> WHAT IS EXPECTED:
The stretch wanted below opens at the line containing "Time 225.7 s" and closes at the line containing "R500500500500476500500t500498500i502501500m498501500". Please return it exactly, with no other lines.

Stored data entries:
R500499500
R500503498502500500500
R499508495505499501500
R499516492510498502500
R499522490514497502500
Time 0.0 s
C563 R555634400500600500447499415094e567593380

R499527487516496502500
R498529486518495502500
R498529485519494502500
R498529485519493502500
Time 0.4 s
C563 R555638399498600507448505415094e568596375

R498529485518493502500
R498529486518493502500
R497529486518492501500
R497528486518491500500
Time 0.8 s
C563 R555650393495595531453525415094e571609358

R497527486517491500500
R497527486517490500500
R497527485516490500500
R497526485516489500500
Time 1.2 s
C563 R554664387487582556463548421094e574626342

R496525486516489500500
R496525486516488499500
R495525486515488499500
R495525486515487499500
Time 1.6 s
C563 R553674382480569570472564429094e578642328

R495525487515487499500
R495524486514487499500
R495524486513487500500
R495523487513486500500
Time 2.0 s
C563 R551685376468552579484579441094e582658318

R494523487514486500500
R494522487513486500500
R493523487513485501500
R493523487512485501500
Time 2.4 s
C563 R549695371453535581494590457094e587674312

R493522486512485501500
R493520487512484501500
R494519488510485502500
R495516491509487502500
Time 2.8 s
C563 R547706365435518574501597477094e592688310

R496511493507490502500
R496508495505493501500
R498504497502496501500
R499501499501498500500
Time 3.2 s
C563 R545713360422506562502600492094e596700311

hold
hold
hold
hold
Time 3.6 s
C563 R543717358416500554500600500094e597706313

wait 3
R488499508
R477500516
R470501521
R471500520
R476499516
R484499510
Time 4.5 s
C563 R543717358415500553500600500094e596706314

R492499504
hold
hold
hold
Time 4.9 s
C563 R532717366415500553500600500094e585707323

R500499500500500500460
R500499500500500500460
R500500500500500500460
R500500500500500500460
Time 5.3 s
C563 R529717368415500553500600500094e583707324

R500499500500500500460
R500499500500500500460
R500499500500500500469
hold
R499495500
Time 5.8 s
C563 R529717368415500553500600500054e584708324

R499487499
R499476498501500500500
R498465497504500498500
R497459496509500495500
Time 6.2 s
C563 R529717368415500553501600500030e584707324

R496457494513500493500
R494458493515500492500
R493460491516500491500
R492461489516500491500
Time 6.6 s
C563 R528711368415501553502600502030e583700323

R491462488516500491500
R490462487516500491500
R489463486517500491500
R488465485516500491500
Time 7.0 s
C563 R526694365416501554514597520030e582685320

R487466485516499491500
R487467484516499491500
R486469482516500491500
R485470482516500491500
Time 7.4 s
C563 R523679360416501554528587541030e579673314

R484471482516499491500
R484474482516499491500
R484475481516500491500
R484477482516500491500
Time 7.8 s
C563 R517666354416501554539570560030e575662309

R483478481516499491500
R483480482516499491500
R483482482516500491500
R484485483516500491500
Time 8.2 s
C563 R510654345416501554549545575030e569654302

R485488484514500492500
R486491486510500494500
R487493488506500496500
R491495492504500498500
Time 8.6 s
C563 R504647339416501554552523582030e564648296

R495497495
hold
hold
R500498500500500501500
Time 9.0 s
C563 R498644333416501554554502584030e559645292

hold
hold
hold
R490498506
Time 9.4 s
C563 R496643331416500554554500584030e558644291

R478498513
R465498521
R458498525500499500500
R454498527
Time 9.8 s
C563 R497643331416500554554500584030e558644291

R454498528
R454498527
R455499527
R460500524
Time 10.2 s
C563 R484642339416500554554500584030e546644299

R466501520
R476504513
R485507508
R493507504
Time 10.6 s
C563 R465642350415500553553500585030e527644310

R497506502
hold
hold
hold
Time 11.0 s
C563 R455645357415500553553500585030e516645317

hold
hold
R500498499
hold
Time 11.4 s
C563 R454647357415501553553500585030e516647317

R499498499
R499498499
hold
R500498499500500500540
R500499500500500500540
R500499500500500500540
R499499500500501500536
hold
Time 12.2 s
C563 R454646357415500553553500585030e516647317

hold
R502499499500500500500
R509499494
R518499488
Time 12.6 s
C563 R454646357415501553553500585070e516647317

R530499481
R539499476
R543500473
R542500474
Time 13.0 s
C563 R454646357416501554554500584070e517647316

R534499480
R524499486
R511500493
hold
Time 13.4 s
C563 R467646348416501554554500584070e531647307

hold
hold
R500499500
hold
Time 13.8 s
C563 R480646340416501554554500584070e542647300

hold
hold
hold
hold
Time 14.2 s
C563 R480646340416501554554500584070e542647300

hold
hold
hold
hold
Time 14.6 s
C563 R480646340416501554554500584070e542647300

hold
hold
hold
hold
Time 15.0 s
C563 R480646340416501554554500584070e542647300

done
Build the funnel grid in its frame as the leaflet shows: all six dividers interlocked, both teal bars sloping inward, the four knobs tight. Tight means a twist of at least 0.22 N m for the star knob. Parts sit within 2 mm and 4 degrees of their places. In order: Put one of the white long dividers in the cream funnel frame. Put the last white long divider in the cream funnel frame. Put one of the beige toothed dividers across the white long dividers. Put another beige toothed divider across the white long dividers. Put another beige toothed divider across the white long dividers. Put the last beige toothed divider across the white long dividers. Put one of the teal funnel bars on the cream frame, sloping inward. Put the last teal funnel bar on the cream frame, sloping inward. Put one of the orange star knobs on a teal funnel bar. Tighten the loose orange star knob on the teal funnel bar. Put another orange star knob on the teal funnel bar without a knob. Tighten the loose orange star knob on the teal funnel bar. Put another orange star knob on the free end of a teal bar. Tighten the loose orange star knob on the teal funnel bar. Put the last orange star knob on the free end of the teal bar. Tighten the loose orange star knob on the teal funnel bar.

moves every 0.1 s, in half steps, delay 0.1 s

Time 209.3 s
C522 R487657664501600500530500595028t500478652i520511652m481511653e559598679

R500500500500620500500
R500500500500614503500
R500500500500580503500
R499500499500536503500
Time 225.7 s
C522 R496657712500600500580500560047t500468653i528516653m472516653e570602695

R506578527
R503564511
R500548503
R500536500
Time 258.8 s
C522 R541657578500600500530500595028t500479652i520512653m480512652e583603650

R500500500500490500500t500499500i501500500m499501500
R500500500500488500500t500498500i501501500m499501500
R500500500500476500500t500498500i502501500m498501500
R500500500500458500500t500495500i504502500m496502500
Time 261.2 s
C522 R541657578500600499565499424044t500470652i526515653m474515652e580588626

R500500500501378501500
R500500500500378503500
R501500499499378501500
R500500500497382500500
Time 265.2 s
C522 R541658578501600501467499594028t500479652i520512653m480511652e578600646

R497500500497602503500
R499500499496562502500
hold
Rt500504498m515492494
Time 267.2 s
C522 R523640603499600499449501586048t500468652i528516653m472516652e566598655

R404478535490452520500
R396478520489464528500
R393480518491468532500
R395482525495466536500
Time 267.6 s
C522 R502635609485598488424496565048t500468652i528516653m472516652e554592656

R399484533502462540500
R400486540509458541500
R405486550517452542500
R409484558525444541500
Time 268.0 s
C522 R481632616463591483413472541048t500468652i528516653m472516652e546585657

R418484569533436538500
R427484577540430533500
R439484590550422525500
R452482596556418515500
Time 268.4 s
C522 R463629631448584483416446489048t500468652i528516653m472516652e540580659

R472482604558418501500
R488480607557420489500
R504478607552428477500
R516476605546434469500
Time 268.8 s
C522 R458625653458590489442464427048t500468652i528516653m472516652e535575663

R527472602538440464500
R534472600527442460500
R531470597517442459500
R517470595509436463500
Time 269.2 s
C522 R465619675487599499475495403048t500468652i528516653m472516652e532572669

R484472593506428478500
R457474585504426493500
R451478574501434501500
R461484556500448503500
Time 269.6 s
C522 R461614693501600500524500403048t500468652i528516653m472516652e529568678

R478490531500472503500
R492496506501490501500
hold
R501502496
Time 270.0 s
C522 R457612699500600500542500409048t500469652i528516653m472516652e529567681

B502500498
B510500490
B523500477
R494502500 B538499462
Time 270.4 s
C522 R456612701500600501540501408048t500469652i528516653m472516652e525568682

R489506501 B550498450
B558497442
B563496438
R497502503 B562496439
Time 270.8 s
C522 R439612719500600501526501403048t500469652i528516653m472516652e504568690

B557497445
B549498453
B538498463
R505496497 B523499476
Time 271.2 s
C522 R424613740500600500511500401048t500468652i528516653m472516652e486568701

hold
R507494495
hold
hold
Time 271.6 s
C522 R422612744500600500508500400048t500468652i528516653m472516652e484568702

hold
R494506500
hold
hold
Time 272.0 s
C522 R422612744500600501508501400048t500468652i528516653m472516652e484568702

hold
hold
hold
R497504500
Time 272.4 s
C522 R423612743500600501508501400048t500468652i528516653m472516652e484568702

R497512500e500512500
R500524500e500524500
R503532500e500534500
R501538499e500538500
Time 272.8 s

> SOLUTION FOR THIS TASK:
Time 225.7 s
C522 R496657712500600500580500560047t500468653i528516653m472516653e570602695

R506578527
R503564511
R500548503
R500536500
Time 258.8 s
C522 R541657578500600500530500595028t500479652i520512653m480512652e583603650

R500500500500490500500t500499500i501500500m499501500
R500500500500488500500t500498500i501501500m499501500
R500500500500476500500t500498500i502501500m498501500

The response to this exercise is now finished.